The platform is in active delivery. You will join at a point where the core infrastructure is running and the next phase of security hardening, automation, and observability is under way. There is meaningful work to deliver from day one.
Key Responsibilities
Build
- Implement new platform capabilities from architectural designs, translating security, governance, and infrastructure requirements into production-grade infrastructure-as-code
- Design and build the platform security and secrets management layer, ensuring all workloads operate with least-privilege credentials and certificates issued through a governed PKI hierarchy
- Implement and enforce security policy across the cluster using admission control, covering workload configuration, image standards, network traffic, and resource constraints
- Build and establish the platform observability stack, providing consistent log aggregation, metrics, distributed tracing, and alerting across all platform components
- Design and implement GitOps delivery automation, ensuring all platform changes flow through version-controlled, auditable pipelines with drift reconciliation
- Build and configure workload autoscaling, ensuring AI workflow workers scale efficiently and cost-effectively in response to demand
- Implement the AI model routing and gateway layer, enabling governed, auditable routing of model traffic with per-consumer rate limiting
Operate
- Own the day-to-day operational health of the platform: monitor for issues, respond to incidents, conduct root-cause analysis, and implement lasting remediation
- Maintain the health of platform data services — database cluster, job queue, and object storage — including backup schedules, failover testing, and capacity management
- Monitor and tune autoscaling and resource configuration as workload patterns evolve, ensuring the platform scales responsively without over-provisioning
- Manage secrets rotation, certificate lifecycle, policy drift detection, and identity configuration as ongoing operational responsibilities
- Participate in planned high-stakes operational procedures — such as secrets infrastructure initialisation and rotation events — applying disciplined, documented execution
Maintain
- Own and evolve the infrastructure-as-code for your areas of the platform; keep all configurations versioned, peer-reviewed, and aligned with the architectural design
- Proactively identify and resolve technical debt — manual processes, undocumented configurations, legacy credential management, and gaps in observability coverage
- Produce and maintain operational runbooks for all platform procedures, ensuring any team member can execute them safely and independently
- Peer-review all platform infrastructure changes produced by your engineering counterpart, providing challenge and quality assurance across the full stack
- Contribute to platform documentation and knowledge-sharing, supporting the wider team's understanding of the platform as it matures
Candidates will need to demonstrate hands-on production delivery experience, not just conceptual familiarity. We expect evidence of real delivery against each of these areas at interview.

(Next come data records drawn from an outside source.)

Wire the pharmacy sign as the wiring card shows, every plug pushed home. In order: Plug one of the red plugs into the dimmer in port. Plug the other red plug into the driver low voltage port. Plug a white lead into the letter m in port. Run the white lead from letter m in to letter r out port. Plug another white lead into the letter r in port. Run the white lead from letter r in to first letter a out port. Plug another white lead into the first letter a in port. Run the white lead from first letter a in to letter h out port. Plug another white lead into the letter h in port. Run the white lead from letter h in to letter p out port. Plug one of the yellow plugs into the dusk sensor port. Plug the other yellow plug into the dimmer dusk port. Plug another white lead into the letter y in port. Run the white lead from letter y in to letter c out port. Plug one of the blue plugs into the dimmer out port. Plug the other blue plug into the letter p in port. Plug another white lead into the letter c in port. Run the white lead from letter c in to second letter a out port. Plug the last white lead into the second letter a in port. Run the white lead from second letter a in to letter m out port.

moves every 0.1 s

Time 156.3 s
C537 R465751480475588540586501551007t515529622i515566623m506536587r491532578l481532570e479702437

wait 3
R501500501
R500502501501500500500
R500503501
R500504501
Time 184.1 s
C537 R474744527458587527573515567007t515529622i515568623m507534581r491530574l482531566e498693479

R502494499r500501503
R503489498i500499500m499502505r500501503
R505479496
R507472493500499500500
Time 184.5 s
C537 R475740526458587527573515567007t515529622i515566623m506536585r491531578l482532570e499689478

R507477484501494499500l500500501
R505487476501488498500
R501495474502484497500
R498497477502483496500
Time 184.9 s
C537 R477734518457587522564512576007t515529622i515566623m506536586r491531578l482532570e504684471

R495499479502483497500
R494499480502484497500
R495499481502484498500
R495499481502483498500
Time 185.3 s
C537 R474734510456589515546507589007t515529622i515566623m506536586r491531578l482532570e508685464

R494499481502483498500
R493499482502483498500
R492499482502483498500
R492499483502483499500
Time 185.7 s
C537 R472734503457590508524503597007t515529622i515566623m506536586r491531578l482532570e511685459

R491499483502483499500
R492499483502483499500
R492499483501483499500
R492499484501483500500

- Kubernetes — production cluster operation (RKE2, EKS, GKE, or equivalent); Helm, RBAC design, multi-namespace workload management
- Secrets management — production deployment of a secrets management platform (HashiCorp Vault or equivalent), covering PKI, dynamic credentials, and workload secrets injection
- Policy-as-code — admission control policy authoring and enforcement in production Kubernetes environments (OPA/Rego, Kyverno, or equivalent)
- GitOps — Fleet, ArgoCD, Flux, or equivalent at production scale; declarative drift reconciliation, rollback strategy, multi-environment targeting
- Observability stack — log aggregation, log pipeline design, distributed tracing (OpenTelemetry or equivalent), and metrics dashboards (Prometheus/Grafana or equivalent)
- API gateway engineering — production deployment and operation of an API or AI gateway (Kong, Envoy, or equivalent); rate limiting, plugin/policy authoring, route management
- Linux platform engineering — networking fundamentals, TLS and PKI, CSI storage operations, container runtime
Job
Information TechnologyWhat We Offer
We empower you to be bold, driving your career to create the future you want. We celebrate and reward your achievements.
SUSE is a dynamic environment that is evolving rapidly, thus requiring agility, strong entrepreneurship and an open mind.
This is a compelling opportunity for the right person to join us as we continue to scale and prosper.
If you’re a big thinker, obsessed by execution and thrive in a dynamic environment in which you can tangibly create a lasting legacy, then please apply now!
We give you the freedom to be yourself. You will work in a global community of unique individuals – like you – with different backgrounds, talents, skills and perspectives. A truly open community where everyone is welcome, has a voice and is encouraged to reach their full potential regardless of age, gender, race, nationality, disability, sexual orientation, religion, or any other characteristics.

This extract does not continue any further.